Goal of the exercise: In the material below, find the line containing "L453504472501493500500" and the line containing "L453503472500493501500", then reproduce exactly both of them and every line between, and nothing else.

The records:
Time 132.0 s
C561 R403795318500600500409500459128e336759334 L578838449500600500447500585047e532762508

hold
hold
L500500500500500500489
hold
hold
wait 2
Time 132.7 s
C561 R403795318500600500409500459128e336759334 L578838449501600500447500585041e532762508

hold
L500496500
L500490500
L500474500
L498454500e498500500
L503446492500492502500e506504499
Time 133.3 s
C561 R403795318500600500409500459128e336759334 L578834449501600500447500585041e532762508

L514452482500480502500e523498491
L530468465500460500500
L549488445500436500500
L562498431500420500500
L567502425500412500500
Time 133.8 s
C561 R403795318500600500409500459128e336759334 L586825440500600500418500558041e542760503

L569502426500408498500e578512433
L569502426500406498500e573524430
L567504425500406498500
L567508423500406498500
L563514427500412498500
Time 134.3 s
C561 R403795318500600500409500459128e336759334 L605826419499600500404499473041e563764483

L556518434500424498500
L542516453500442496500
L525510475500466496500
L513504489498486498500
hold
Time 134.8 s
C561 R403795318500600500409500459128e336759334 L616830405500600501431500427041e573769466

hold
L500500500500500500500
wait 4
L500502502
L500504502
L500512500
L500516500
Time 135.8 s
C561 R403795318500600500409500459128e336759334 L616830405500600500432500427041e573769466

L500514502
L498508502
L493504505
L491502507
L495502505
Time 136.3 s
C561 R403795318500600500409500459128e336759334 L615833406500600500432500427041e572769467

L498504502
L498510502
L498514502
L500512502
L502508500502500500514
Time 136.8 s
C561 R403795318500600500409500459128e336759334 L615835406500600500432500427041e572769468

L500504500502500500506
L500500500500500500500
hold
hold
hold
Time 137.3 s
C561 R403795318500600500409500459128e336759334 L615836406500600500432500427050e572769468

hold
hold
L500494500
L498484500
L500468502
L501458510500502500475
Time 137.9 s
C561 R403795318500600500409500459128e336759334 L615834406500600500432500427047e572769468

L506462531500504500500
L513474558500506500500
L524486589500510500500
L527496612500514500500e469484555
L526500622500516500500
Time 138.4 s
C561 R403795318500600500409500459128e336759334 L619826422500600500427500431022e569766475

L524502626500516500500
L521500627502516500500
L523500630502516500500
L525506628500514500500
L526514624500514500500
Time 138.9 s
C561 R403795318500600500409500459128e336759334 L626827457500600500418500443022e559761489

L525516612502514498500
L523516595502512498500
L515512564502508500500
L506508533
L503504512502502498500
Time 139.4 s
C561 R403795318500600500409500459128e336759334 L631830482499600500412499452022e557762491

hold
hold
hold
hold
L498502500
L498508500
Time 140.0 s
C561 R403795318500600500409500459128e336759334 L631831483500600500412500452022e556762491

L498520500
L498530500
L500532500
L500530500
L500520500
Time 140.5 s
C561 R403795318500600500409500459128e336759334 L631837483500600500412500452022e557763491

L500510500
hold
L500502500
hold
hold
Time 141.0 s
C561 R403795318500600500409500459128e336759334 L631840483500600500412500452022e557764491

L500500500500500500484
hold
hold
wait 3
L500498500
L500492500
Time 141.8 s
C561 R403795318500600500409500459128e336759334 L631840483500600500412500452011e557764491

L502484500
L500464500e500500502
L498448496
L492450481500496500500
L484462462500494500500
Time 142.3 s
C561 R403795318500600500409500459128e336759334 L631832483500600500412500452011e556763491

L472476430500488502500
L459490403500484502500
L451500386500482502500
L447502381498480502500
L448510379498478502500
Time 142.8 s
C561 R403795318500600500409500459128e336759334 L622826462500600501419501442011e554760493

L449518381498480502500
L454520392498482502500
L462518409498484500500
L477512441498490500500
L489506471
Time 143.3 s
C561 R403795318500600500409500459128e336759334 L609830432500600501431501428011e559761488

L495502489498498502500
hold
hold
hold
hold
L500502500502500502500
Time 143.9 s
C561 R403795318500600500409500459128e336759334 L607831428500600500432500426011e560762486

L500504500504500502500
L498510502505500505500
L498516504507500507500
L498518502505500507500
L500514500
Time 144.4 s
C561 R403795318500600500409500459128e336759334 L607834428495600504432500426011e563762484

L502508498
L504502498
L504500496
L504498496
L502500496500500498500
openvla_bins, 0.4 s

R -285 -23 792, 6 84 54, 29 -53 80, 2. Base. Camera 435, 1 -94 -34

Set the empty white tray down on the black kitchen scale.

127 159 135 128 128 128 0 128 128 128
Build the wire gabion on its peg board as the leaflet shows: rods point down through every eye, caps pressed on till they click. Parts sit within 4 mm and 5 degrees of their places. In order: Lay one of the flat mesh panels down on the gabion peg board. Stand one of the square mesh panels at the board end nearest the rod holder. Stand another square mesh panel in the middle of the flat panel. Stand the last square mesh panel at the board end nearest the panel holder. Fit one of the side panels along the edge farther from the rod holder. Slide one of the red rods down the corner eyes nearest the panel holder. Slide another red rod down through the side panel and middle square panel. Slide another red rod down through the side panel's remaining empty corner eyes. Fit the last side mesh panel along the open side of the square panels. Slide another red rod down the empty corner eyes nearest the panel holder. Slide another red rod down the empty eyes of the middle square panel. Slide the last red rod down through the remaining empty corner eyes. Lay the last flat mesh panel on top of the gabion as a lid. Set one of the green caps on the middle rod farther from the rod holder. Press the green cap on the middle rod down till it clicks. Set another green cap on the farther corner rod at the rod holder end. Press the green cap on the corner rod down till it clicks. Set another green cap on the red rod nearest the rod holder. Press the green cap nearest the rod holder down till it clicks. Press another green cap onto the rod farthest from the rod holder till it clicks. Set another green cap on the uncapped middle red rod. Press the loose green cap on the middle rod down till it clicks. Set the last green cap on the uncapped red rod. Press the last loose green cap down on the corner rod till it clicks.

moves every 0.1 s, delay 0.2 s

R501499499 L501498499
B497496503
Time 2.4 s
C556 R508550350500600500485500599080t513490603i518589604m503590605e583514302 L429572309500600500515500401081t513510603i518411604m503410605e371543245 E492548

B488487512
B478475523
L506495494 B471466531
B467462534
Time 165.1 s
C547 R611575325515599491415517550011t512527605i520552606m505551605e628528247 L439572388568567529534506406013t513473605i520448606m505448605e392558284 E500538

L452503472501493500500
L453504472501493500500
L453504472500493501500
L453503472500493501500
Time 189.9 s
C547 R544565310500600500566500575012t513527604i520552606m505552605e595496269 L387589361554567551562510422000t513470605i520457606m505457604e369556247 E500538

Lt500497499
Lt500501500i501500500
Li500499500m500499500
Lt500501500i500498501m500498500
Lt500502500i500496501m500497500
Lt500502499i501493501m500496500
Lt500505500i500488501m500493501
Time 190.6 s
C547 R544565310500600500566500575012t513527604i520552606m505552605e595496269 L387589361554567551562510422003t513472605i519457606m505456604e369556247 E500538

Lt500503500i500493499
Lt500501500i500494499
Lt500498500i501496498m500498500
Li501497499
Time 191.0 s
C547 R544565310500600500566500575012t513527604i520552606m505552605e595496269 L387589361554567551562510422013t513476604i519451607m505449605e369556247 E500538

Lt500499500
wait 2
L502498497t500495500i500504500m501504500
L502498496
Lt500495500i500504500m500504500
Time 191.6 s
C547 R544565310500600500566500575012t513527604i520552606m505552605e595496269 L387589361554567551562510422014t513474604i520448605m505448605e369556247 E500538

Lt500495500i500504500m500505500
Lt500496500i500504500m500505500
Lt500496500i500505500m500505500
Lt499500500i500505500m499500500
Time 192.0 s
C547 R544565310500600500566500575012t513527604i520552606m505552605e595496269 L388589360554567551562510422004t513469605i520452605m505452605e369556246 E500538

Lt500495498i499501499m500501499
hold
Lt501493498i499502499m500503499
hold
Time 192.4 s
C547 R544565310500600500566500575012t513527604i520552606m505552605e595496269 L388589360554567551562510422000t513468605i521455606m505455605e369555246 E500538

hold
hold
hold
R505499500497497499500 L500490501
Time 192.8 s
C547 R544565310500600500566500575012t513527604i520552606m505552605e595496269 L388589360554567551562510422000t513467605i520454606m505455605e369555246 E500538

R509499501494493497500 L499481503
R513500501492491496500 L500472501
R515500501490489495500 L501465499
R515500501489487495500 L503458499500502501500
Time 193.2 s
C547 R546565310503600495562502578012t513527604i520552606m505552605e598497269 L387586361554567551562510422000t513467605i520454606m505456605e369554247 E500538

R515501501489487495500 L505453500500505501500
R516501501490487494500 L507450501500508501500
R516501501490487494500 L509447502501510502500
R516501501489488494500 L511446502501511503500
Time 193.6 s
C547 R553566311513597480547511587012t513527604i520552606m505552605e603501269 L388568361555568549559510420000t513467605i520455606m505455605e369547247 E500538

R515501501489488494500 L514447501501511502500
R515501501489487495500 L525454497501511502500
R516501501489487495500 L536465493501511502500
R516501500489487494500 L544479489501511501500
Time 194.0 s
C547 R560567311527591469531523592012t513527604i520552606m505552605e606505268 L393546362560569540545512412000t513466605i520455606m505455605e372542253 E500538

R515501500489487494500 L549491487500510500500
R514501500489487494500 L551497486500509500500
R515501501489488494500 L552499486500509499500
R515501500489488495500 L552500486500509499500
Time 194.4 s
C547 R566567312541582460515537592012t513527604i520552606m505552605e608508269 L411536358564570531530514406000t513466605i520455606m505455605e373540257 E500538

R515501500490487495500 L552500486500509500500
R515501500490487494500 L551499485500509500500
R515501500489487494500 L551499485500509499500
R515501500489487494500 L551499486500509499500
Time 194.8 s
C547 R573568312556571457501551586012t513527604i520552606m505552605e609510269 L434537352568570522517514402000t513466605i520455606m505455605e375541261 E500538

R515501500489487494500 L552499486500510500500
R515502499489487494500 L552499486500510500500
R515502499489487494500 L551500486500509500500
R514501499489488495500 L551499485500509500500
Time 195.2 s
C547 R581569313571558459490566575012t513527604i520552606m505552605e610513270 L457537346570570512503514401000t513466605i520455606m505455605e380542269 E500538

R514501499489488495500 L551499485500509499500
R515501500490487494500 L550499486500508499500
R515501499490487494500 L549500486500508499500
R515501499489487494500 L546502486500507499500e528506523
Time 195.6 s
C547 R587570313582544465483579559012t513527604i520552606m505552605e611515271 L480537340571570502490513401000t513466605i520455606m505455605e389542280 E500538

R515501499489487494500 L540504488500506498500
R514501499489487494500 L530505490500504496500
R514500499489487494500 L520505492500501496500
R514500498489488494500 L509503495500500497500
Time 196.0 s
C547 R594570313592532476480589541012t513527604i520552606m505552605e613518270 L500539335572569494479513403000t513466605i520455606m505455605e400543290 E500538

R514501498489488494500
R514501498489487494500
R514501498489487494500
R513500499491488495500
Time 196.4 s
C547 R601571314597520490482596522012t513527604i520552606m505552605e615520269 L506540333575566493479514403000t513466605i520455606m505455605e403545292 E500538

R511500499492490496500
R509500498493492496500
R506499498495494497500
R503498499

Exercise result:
L453504472501493500500
L453504472500493501500
L453503472500493501500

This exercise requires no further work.